À cette fin, la Turquie et les factions affiliées ont ouvert le passage de Hamam avec le Hatay en 2019 pour faciliter le vol et l’expédition de « l’huile d’olive d’Afrin » vers la Turquie, selon Sheikho.
Il a noté : « Entre 2018 et 2019, les autorités turques, par l’intermédiaire du ministre de l’Agriculture, ont annoncé la saisie de 70 000 tonnes de pétrole, affirmant que cette quantité leur avait été accordée en guise de soutien après la libération d’Afrin des groupes kurdes. »
Les autorités turques ont également exporté l’huile volée vers l’Espagne en tant que production turque destinée à améliorer l’économie.
Le processus de transport de l’huile d’olive des Kurdes est effectué par un certain nombre de commerçants dans la salle agricole du « Rameau d’olivier » à Afrin, une installation fondée après l’occupation d’Afrin, avec Tamer Kredi à sa tête.
Sheikho a souligné : « La société Kredi, propriété de Tamer Kredi, monopolise et collecte la production d’huile d’olive dans la région pour l’envoyer en Turquie en tant que production turque. »
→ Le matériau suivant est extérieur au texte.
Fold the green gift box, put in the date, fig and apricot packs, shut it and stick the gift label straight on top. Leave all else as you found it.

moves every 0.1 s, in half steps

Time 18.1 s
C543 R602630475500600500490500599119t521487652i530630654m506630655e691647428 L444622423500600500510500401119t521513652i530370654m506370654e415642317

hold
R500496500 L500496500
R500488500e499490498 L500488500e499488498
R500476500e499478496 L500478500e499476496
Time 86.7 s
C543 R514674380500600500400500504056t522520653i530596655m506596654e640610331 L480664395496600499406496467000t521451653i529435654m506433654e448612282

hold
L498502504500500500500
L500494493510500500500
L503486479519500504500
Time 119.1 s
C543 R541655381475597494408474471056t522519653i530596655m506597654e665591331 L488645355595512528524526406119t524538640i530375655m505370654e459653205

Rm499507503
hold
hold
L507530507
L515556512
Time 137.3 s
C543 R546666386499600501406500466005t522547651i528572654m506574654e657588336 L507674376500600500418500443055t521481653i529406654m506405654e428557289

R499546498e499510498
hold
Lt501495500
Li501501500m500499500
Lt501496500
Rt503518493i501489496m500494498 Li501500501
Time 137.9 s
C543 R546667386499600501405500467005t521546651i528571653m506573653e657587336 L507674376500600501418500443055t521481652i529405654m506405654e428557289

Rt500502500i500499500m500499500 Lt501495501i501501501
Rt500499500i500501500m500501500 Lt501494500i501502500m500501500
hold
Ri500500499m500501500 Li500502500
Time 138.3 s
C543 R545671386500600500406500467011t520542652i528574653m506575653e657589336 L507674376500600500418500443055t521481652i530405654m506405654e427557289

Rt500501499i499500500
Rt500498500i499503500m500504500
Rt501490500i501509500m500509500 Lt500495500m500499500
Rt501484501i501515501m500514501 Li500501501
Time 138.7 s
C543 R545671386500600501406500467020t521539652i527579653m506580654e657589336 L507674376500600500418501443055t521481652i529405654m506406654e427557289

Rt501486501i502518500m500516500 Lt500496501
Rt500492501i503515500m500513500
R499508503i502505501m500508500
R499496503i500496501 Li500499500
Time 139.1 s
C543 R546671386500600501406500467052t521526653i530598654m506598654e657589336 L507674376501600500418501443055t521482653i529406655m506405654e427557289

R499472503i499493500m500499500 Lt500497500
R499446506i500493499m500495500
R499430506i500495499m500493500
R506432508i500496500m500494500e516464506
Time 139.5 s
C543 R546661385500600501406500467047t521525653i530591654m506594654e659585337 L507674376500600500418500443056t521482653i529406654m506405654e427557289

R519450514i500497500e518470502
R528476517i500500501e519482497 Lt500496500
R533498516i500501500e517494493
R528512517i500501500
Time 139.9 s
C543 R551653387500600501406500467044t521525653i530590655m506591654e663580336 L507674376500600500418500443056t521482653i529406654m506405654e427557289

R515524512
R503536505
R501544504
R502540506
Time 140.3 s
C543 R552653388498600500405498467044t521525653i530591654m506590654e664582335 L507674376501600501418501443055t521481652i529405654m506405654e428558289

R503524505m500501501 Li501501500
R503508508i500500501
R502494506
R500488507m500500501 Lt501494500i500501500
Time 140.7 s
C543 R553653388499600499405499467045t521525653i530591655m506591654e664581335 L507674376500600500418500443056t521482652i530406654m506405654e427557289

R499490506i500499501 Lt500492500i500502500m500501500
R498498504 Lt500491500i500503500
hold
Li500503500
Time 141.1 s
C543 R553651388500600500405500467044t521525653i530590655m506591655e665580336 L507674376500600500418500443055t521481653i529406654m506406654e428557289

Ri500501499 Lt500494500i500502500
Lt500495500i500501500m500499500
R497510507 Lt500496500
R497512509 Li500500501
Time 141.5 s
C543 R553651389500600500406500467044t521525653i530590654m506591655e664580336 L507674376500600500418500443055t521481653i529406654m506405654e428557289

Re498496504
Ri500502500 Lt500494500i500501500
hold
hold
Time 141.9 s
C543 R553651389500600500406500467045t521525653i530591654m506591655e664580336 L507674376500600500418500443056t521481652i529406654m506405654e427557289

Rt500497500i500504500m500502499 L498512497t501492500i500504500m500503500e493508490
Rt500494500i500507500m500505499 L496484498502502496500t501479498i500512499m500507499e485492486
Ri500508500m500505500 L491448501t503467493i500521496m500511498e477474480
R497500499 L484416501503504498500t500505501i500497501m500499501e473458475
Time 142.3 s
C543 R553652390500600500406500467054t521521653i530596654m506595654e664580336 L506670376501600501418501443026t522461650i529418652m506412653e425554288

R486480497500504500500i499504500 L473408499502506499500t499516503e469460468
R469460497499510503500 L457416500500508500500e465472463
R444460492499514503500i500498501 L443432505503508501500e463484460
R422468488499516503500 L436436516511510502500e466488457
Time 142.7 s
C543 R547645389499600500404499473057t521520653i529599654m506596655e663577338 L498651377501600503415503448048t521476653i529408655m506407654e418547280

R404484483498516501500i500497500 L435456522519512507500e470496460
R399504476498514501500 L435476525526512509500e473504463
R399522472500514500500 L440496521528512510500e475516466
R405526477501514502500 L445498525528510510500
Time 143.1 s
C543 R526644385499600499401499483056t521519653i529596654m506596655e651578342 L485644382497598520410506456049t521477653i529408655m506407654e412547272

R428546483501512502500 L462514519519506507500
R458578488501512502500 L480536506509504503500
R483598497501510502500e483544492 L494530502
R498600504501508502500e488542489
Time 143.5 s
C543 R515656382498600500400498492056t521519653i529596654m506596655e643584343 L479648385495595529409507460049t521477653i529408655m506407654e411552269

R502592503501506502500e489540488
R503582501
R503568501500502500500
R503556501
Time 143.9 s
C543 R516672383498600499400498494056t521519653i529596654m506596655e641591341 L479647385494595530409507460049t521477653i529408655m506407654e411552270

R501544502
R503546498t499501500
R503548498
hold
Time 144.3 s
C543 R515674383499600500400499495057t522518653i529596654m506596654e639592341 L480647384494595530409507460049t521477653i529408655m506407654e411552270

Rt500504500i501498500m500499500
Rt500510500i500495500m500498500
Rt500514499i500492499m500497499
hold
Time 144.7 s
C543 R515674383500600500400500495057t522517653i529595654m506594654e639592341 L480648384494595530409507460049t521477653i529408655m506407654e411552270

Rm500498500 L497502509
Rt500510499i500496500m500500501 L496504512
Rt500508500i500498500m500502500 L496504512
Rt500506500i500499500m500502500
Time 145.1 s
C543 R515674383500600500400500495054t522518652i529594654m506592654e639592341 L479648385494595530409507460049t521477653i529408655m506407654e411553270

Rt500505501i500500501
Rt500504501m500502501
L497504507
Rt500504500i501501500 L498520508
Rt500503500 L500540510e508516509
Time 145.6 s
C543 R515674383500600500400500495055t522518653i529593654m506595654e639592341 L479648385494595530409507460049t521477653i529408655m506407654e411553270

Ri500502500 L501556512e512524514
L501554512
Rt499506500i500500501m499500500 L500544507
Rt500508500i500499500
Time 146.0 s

La Turquie fait la même chose que le gouvernement
Les restrictions imposées par la Turquie et le SNA pour empêcher l’exportation de l’huile d’olive vers d’autres régions syriennes sont similaires à celles imposées autrefois aux Kurdes par le gouvernement syrien, a souligné Cheikho.
Une source locale, qui a préféré rester anonyme, a déclaré à North Press que sous le pouvoir du gouvernement avant 2011, tous les commerçants de la région achetaient l’huile d’olive en faveur d’un commerçant influent appelé Mahmoud Fakher, un résident d’Idlib, qui à son tour envoyait l’huile à une entreprise de la ville syrienne de Tartous pour qu’il soit mis en bouteille et exporté à l’étranger.
L’entreprise de Tartous était dirigée par des individus de la famille Makhlouf, proches du président Bachar al-Assad, a ajouté la source.
Avant la guerre en Syrie, le prix de chaque boîte d’huile d’olive était de 2 000 livres syriennes (SYP, environ 40 dollars). Lorsque les autorités kurdes sont venues diriger Afrin, le prix est monté à 20 000, et aujourd’hui, chaque boîte (16 kilos) est vendue à 20 000 livres syriennes (SYP, environ 40 dollars) environ 85 dollars (1 190 000 SYP) ; mais c’est si peu au vu des vols et des redevances imposés, selon Sheikho.
130 000 hectares d’oliveraies avant la guerre
Mamdoh Tobal, un ingénieur agronome d’Afrin résidant à Tabqa, une ville du gouvernorat de Raqqa, a révélé à North Press que les statistiques réalisées en 2011 par le département de l’agriculture d’Afrin indiquent que les espaces forestiers étaient d’environ 18 500 hectares, les espaces de forêts cultivées de 21 000 hectares et les espaces cultivés en oliviers atteignaient environ 130 000 hectares (environ 13 millions d’oliviers).
Tobal a ajouté que sur plus de 60% de la campagne d’Afrin, on avait planté des oliviers qui revêtent une importance agricole majeure pour les habitants en termes de consommation domestique, de bois de chauffage pour l’hiver, de fourrage pour les animaux, mais aussi une rentrée d’agent grâce à l’exportation de la production excédentaire d’olives ou de son huile.